Si, era cierto, la ley no permitía que las mujeres ocuparan el trono, pero la niña representaba las esperanzas de un vientre para dar, en un futuro, un heredero a la corona, además, era su hija, fruto del gran amor que él y la reina María Teresa se tenían.

Se alejó tanto como pudo mientras oprimía a su hijita contra su pecho, y en la otra mano, llevaba algo, una piedra que jamás se hubiera atrevido a tocar, hasta ahora.

Llegó a la parte más alejada de los jardines, jadeante, a un lugar donde la luna llena se veía en su máximo esplendor.
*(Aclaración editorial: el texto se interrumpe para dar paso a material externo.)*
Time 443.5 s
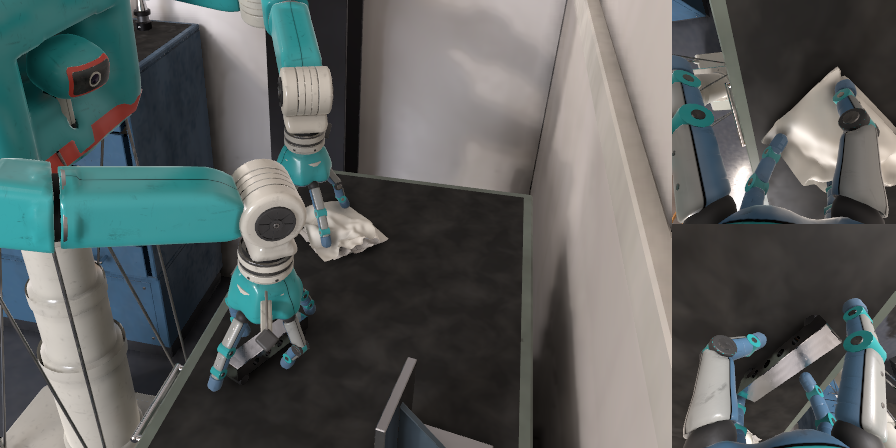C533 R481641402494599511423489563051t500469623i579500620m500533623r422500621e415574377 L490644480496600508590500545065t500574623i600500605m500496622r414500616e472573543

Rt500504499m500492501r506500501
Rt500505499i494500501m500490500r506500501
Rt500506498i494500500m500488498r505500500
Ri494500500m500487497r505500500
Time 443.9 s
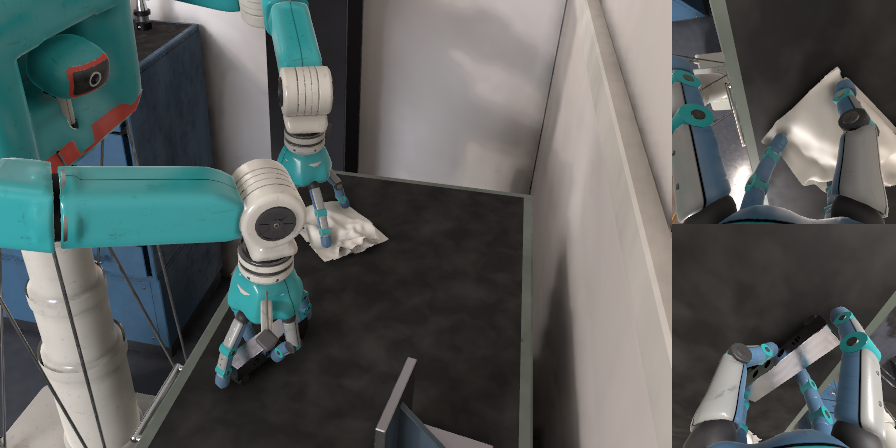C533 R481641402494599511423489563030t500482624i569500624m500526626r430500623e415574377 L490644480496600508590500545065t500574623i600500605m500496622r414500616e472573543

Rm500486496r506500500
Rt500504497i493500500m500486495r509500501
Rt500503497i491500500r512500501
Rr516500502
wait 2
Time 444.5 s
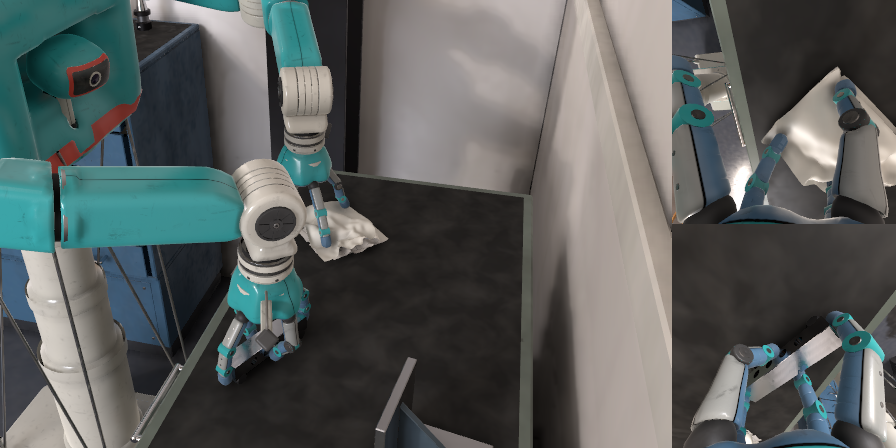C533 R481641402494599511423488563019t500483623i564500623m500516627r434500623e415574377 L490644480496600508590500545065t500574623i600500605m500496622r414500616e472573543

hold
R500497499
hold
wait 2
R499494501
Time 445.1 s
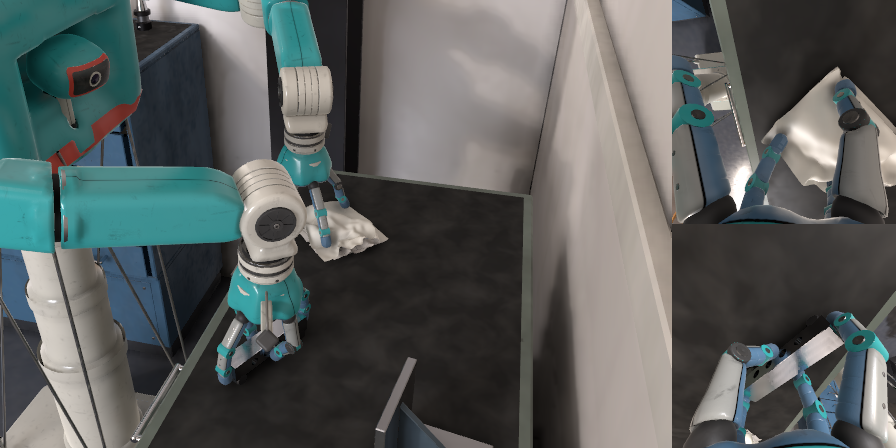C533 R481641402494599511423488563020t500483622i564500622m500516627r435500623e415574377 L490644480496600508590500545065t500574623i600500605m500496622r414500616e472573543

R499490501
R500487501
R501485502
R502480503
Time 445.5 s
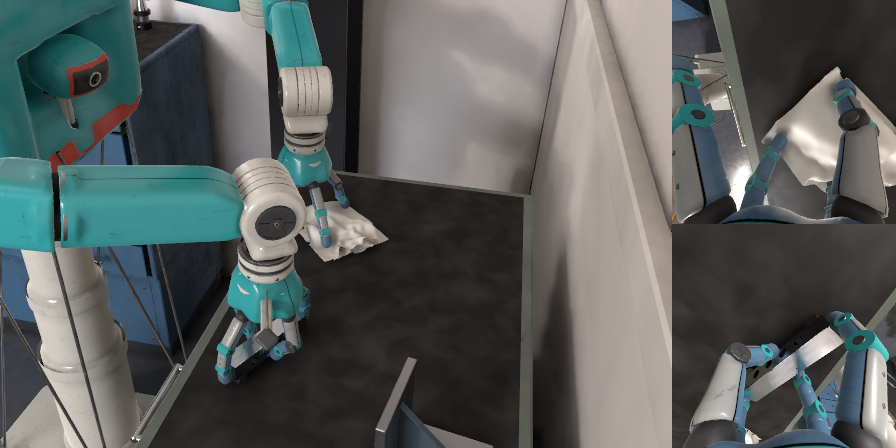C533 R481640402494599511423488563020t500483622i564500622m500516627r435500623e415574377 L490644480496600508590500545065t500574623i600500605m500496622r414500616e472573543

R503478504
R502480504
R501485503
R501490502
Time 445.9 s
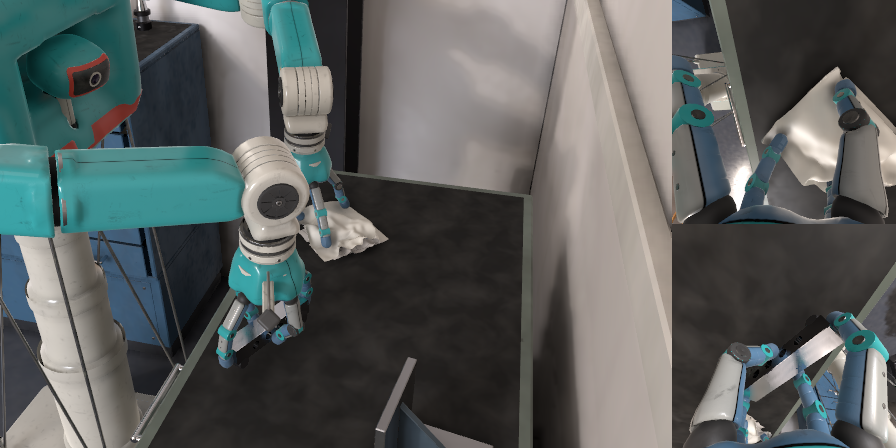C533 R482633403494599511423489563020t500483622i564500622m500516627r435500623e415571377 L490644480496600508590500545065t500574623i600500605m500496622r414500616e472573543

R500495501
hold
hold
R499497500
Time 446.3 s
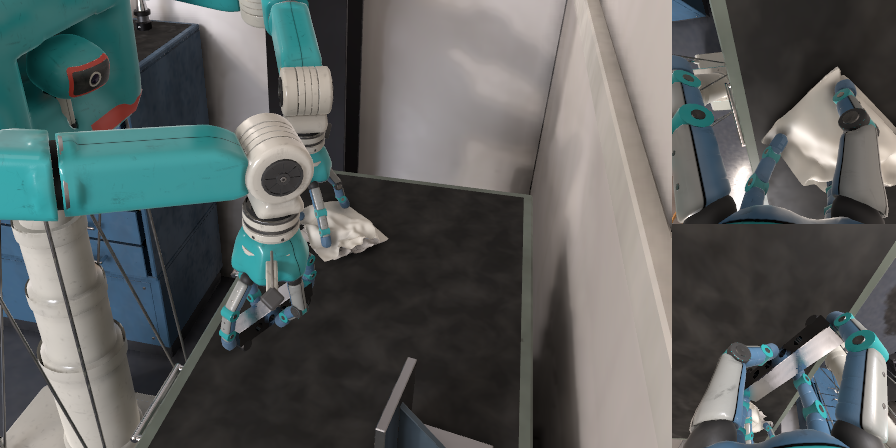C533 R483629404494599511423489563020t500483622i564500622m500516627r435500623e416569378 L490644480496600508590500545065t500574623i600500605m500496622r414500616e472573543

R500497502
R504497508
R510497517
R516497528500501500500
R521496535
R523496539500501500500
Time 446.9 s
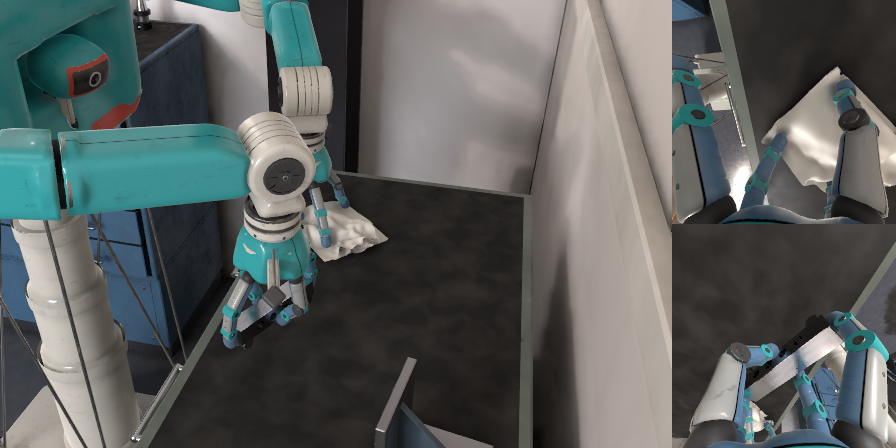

Decidido, caminó hasta el claro de luz y colocó a la pequeña en el césped, hincándose a su lado.

Sabía que aquello era algo prohibido; su monarquía estaba basada en el catolicismo, por eso, cualquier acto realizado fuera de la liturgia habitual, era considerado como pagano, pero en aquél momento de desesperación, lo que menos le importaba era si obedecía a Dios o al Diablo.

Estaba dispuesto a salvar a como diera lugar la vida de su pequeña, por eso, había recurrido a aquel antiguo ritual, propio de los Parisis, aquella antigua civilización de ascendencia celta que había fundado la Ciudad y que, por supuesto, cargaban consigo la mítica piedra que había pasado de generación en generación dentro de su familia y que ahora él tenía en sus manos: El Cristal de Plata, la fuente del poder lunar, de la Diosa dadora de vida.

¡Que Jesucristo lo perdonara! Ya después se encargaría de bautizar a la niña e instruirla en el catolicismo, pero ahora, lo importante era salvarle la vida.

- Amada Diosa Lunar – comenzó sus plegarias – te entrego a mi hija para que la adoptes como tuya, para que la reclames como tu princesa y la llenes de tu vida, belleza y bondad. Desde ahora y hasta el día de su muerte, ella portará tu marca, la de los Descendientes de la Luna, será la guardiana del Cristal de Plata, y de todo el poder que representa. ¡Acéptala, Señora mía, y bríndale tu vida!

Ante los atónitos ojos del Rey, el Cristal de Plata comenzó a flotar para posarse sobre la recién nacida, mientras un rayo luz bajaba directamente a ella y colocaba sobre su frente, una marca en forma de luna creciente brillante.

La pequeña comenzó a llorar, dando por fin la primera bocanada de aire, recuperando el color y despertando a la vida.

El hombre se acercó a su pequeña, tomándola entre sus brazos, observándola con ternura. Su hija se había salvado y ahora pertenecía a un linaje más alto, y más antiguo que el de él mismo. Sí, debía ser bautizada, pero ahora era la guardiana del secreto lunar y como tal, tenía que saber su origen divino.

A partir de ese momento, Luis XIV, el Rey Sol, Monarca absoluto de Francia, se convirtió en el padre de Serena, la Princesa de la Luna Llena.